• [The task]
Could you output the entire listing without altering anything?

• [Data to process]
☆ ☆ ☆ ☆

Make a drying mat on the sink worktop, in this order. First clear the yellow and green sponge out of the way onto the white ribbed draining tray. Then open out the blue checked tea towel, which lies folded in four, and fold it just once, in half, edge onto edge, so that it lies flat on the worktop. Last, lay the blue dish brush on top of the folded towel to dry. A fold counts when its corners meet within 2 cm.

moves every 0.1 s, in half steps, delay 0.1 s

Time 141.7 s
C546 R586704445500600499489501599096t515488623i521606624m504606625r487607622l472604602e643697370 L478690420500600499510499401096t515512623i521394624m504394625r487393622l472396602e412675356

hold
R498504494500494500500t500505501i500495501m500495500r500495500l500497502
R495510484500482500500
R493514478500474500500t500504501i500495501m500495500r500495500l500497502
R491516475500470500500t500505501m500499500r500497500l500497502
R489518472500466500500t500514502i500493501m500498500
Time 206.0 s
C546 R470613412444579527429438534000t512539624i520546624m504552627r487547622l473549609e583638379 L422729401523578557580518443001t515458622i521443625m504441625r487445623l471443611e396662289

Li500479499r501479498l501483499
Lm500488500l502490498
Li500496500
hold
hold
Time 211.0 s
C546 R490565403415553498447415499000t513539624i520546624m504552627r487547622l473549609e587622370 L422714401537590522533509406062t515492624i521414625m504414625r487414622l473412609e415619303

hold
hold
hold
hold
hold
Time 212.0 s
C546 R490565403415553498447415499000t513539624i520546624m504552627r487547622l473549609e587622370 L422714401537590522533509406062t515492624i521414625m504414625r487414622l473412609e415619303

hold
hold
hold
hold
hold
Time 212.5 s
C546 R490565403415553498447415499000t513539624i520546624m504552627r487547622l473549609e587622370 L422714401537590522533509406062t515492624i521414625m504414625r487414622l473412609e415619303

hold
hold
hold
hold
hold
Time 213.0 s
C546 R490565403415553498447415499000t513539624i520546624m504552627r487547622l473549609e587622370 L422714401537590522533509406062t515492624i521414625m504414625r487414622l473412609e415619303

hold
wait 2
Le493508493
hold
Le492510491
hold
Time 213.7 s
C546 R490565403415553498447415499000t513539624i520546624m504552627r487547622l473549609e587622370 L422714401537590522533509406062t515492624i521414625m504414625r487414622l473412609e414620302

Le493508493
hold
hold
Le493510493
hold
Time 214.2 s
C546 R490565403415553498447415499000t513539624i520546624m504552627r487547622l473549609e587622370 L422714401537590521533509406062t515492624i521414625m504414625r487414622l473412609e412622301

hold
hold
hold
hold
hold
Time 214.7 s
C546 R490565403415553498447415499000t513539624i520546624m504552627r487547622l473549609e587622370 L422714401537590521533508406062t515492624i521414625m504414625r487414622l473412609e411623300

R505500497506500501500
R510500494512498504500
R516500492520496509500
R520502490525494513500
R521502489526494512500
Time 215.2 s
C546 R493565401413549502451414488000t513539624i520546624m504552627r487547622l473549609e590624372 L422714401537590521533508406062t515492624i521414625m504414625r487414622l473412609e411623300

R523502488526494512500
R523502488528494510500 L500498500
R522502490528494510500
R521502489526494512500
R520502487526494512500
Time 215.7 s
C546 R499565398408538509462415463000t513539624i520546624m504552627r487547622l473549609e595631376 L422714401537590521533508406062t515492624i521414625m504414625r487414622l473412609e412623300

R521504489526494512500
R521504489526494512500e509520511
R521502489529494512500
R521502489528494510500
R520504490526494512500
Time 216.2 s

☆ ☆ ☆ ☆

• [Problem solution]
Make a drying mat on the sink worktop, in this order. First clear the yellow and green sponge out of the way onto the white ribbed draining tray. Then open out the blue checked tea towel, which lies folded in four, and fold it just once, in half, edge onto edge, so that it lies flat on the worktop. Last, lay the blue dish brush on top of the folded towel to dry. A fold counts when its corners meet within 2 cm.

moves every 0.1 s, in half steps, delay 0.1 s

Time 141.7 s
C546 R586704445500600499489501599096t515488623i521606624m504606625r487607622l472604602e643697370 L478690420500600499510499401096t515512623i521394624m504394625r487393622l472396602e412675356

hold
R498504494500494500500t500505501i500495501m500495500r500495500l500497502
R495510484500482500500
R493514478500474500500t500504501i500495501m500495500r500495500l500497502
R491516475500470500500t500505501m500499500r500497500l500497502
R489518472500466500500t500514502i500493501m500498500
Time 206.0 s
C546 R470613412444579527429438534000t512539624i520546624m504552627r487547622l473549609e583638379 L422729401523578557580518443001t515458622i521443625m504441625r487445623l471443611e396662289

Li500479499r501479498l501483499
Lm500488500l502490498
Li500496500
hold
hold
Time 211.0 s
C546 R490565403415553498447415499000t513539624i520546624m504552627r487547622l473549609e587622370 L422714401537590522533509406062t515492624i521414625m504414625r487414622l473412609e415619303

hold
hold
hold
hold
hold
Time 212.0 s
C546 R490565403415553498447415499000t513539624i520546624m504552627r487547622l473549609e587622370 L422714401537590522533509406062t515492624i521414625m504414625r487414622l473412609e415619303

hold
hold
hold
hold
hold
Time 212.5 s
C546 R490565403415553498447415499000t513539624i520546624m504552627r487547622l473549609e587622370 L422714401537590522533509406062t515492624i521414625m504414625r487414622l473412609e415619303

hold
hold
hold
hold
hold
Time 213.0 s
C546 R490565403415553498447415499000t513539624i520546624m504552627r487547622l473549609e587622370 L422714401537590522533509406062t515492624i521414625m504414625r487414622l473412609e415619303

hold
wait 2
Le493508493
hold
Le492510491
hold
Time 213.7 s
C546 R490565403415553498447415499000t513539624i520546624m504552627r487547622l473549609e587622370 L422714401537590522533509406062t515492624i521414625m504414625r487414622l473412609e414620302

Le493508493
hold
hold
Le493510493
hold
Time 214.2 s
C546 R490565403415553498447415499000t513539624i520546624m504552627r487547622l473549609e587622370 L422714401537590521533509406062t515492624i521414625m504414625r487414622l473412609e412622301

hold
hold
hold
hold
hold
Time 214.7 s
C546 R490565403415553498447415499000t513539624i520546624m504552627r487547622l473549609e587622370 L422714401537590521533508406062t515492624i521414625m504414625r487414622l473412609e411623300

R505500497506500501500
R510500494512498504500
R516500492520496509500
R520502490525494513500
R521502489526494512500
Time 215.2 s
C546 R493565401413549502451414488000t513539624i520546624m504552627r487547622l473549609e590624372 L422714401537590521533508406062t515492624i521414625m504414625r487414622l473412609e411623300

R523502488526494512500
R523502488528494510500 L500498500
R522502490528494510500
R521502489526494512500
R520502487526494512500
Time 215.7 s
C546 R499565398408538509462415463000t513539624i520546624m504552627r487547622l473549609e595631376 L422714401537590521533508406062t515492624i521414625m504414625r487414622l473412609e412623300

R521504489526494512500
R521504489526494512500e509520511
R521502489529494512500
R521502489528494510500
R520504490526494512500
Time 216.2 s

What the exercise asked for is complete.